B. cereus and S. aureus 29213 treated for 24h and not treated with HAEPM and BF were fixed in a glutaraldehyde solution at 2.5% in cacodylate buffer 0.1mol/L, pH 7,2-7,4, at room temperature for 6h. After three successive washes with cacodylate buffer 0.1mol/L, an osmium tetroxide solution was fixed at 1% in cacodylate buffer for 1h, at room temperature. The material was washed in a buffer solution and immersed in aqueous solution of tannic acid at 1%, for 20 minutes. After washing, it was fixed for the second time with an osmium tetroxide solution for 90 minutes, followed by dehydration in ethanol solutions. Then, the material was infiltrated with a mixture of Epon: acetone (1:1) resin and included in Epon resin.

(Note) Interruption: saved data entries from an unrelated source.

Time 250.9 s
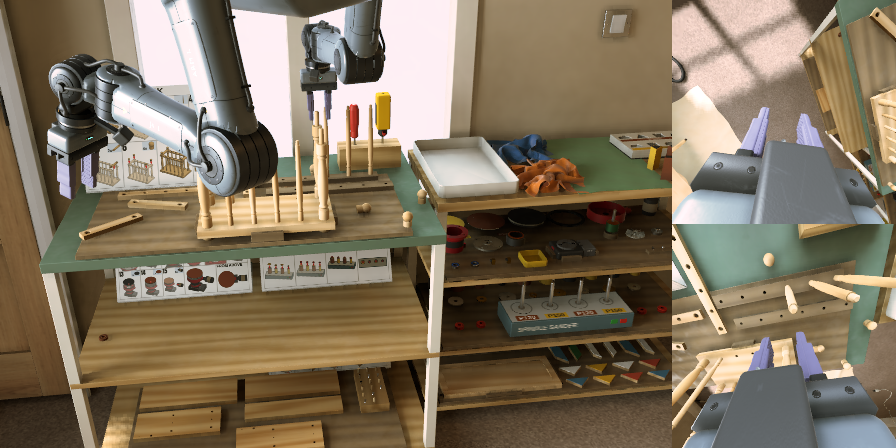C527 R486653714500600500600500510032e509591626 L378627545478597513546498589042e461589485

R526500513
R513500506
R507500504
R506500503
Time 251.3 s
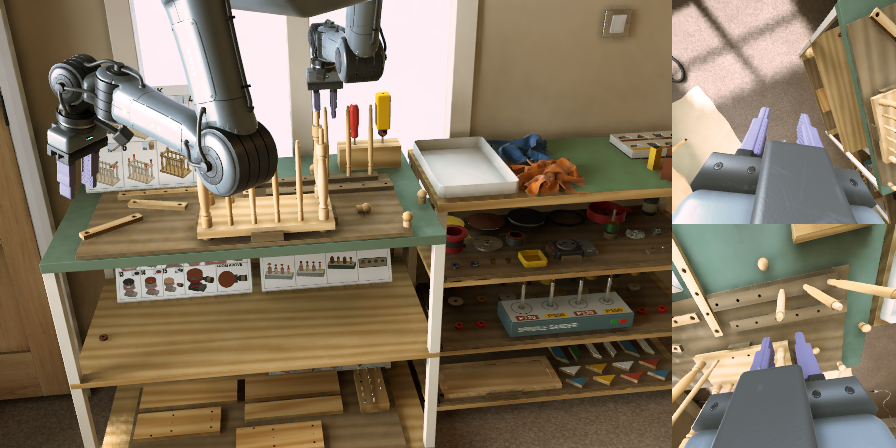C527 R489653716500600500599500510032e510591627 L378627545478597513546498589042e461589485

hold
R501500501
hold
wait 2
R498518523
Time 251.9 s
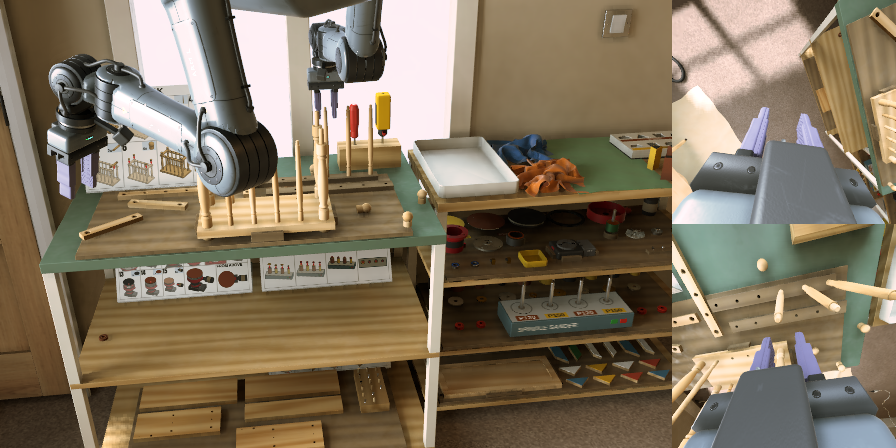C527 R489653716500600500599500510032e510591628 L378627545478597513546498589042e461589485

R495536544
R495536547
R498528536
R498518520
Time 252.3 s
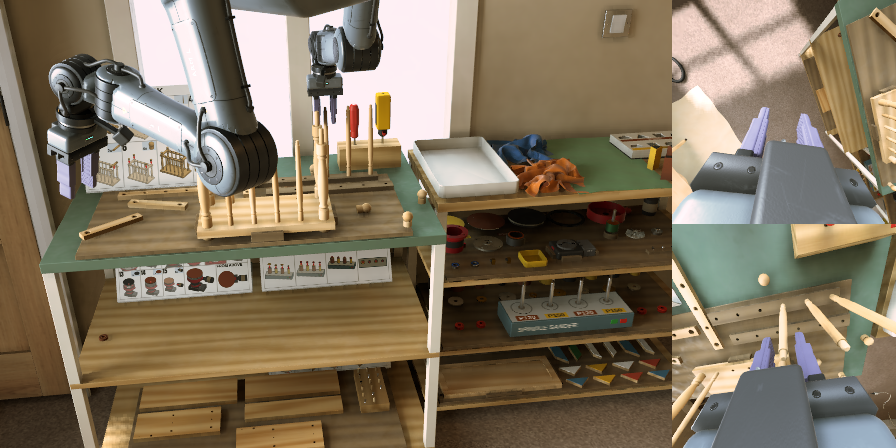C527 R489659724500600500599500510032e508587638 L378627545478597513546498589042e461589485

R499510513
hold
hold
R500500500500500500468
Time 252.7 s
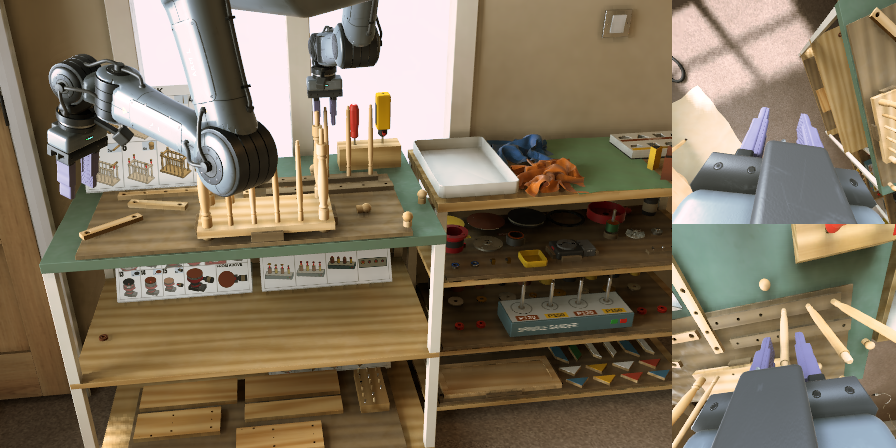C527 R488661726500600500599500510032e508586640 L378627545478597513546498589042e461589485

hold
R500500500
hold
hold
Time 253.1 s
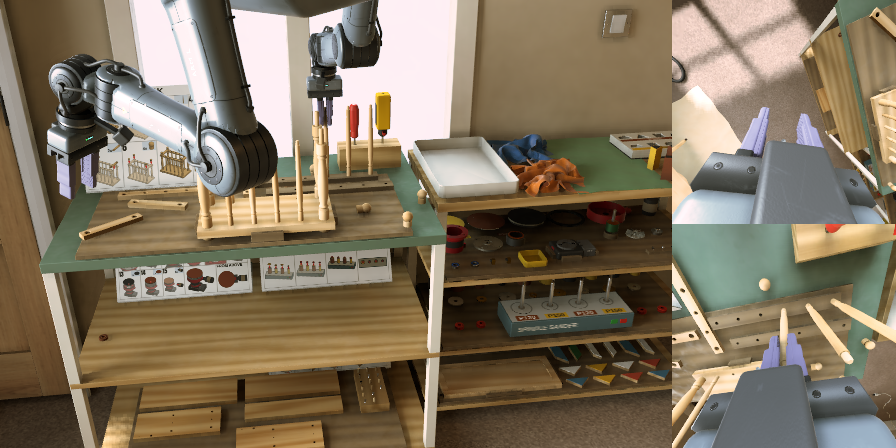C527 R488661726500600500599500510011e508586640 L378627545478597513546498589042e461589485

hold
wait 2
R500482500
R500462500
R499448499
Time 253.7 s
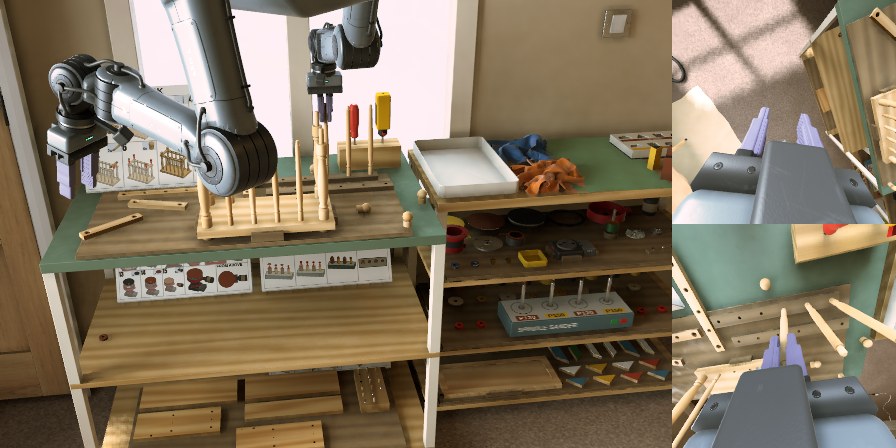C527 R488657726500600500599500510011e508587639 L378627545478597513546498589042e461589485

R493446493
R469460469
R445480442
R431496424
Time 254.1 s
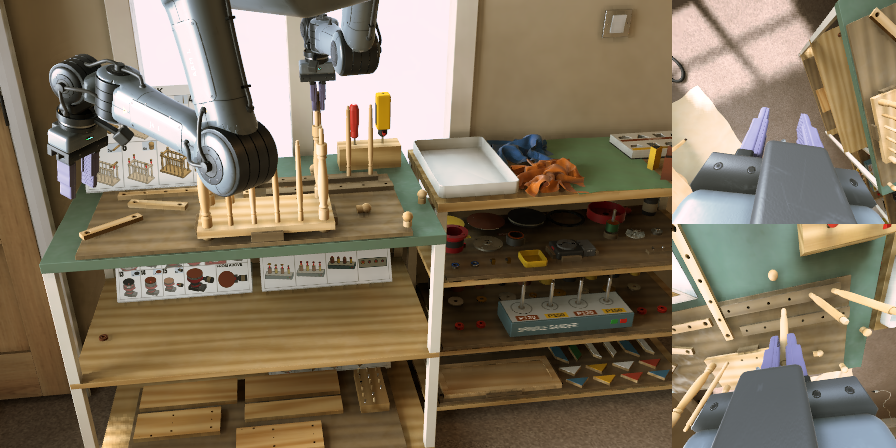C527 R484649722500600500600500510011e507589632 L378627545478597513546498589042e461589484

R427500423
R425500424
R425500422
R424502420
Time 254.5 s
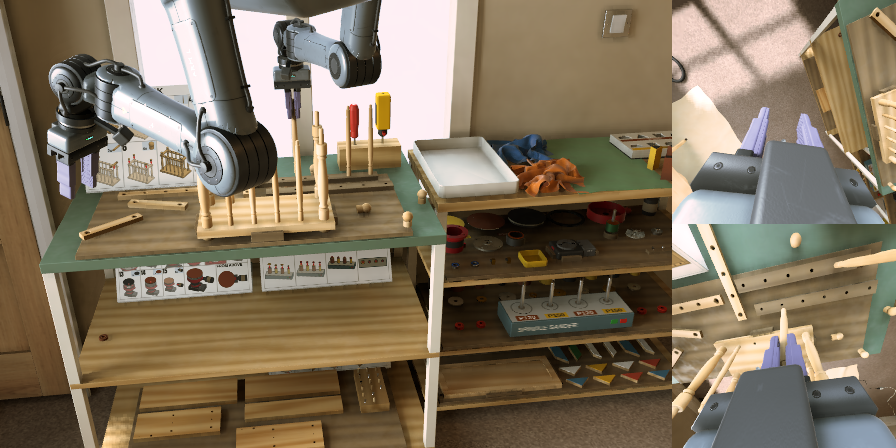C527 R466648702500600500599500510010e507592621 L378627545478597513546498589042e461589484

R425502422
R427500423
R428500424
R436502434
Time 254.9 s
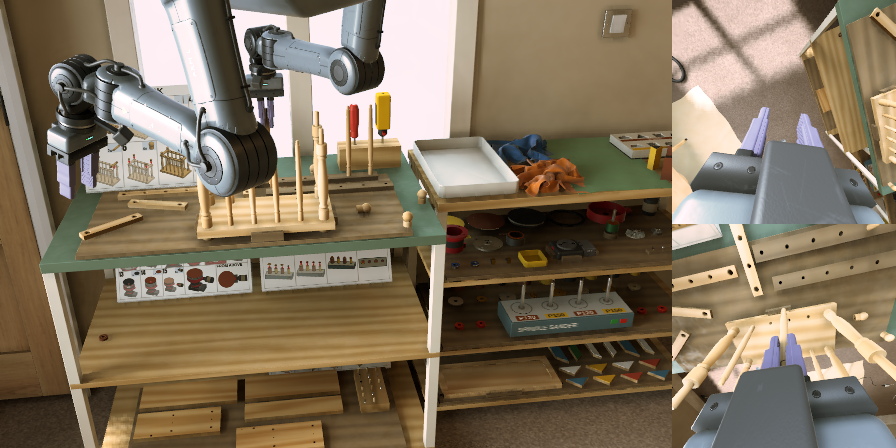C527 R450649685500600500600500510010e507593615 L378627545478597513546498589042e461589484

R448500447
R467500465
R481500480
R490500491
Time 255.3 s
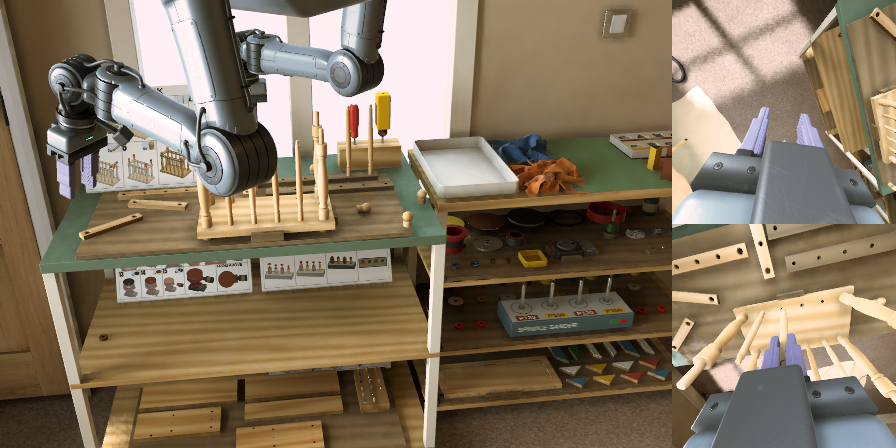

Ultrathin sections were obtained in LEIC UC6 ultra microtome, stained with uranyl acetate and lead citrate, and images were obtained in a Tecnai G2 FEI TEM at 80keV.

Extraction and analysis of protein from the bacterial cell wall by SDS-PAGE

The inoculum from an 18-24h bacterial culture (BHI broth) was submitted to centrifugation (X 16000g /10min), discarding the supernatant. Two mL of HAEPMB and BF (1 X MIC and 2X MIC), 6.4mM SDS, 4µg/mL vancomycin (B. cereus), and 0.5µg/mL vancomycin (S. aureus) were added to each pellet. Then they were incubated for 24h on a rotary incubator shaker (TE-240, Tecnal) at 37°C and 200rpm. The material was transferred to plastic microtubes and centrifuged at 16000g/ 10min. Supernatant was separated to analyze the extraction of proteins through electrophoresis in SDSPAGE. For electrophoresis, the analyzed sample was heated at 100°C for 5min with sample buffer (1:1). Benchmark TM Protein Marker was used as a protein marker. Gel was used at a concentration of 12%, with the gel running in the electrophoresis device Power supply- EPS 301 (Amersham Biosciences) at 120V/ 80A. All gels were silver stained (Silver Stains Plus Kit, Amersham Biosciences) [18]. HAEPMB, BF, BHI broth, and vancomycin were used as control.

Statistical analysis

Results were analyzed using ANOVA followed by Tukey’s Multiple Comparison Test using the GraphPad Instat® software (version 5.0). Results with P‹0.05 were considered statistically significant.

Results and Discussion

Inhibitory potential of Pseudobombax marginatum

HAEPMB had an inhibitory activity against the Gram-positive bacteria studied, except for L. monocytogenes, and was seen as inactive against Gram-negative bacteria, at the concentrations tested (Table 1). B. cereus was the most susceptible bacterium to HAEPMB with MIC of 0.5mg/mL, followed by S. aureus 29213 and 33591, with MIC corresponding to 1.0mg/mL. The HAEPMB showed bactericidal activity at concentrations of 0.5mg/mL for B. cereus and 2.0mg/mL for the strains of S. aureus 29213 and 33591.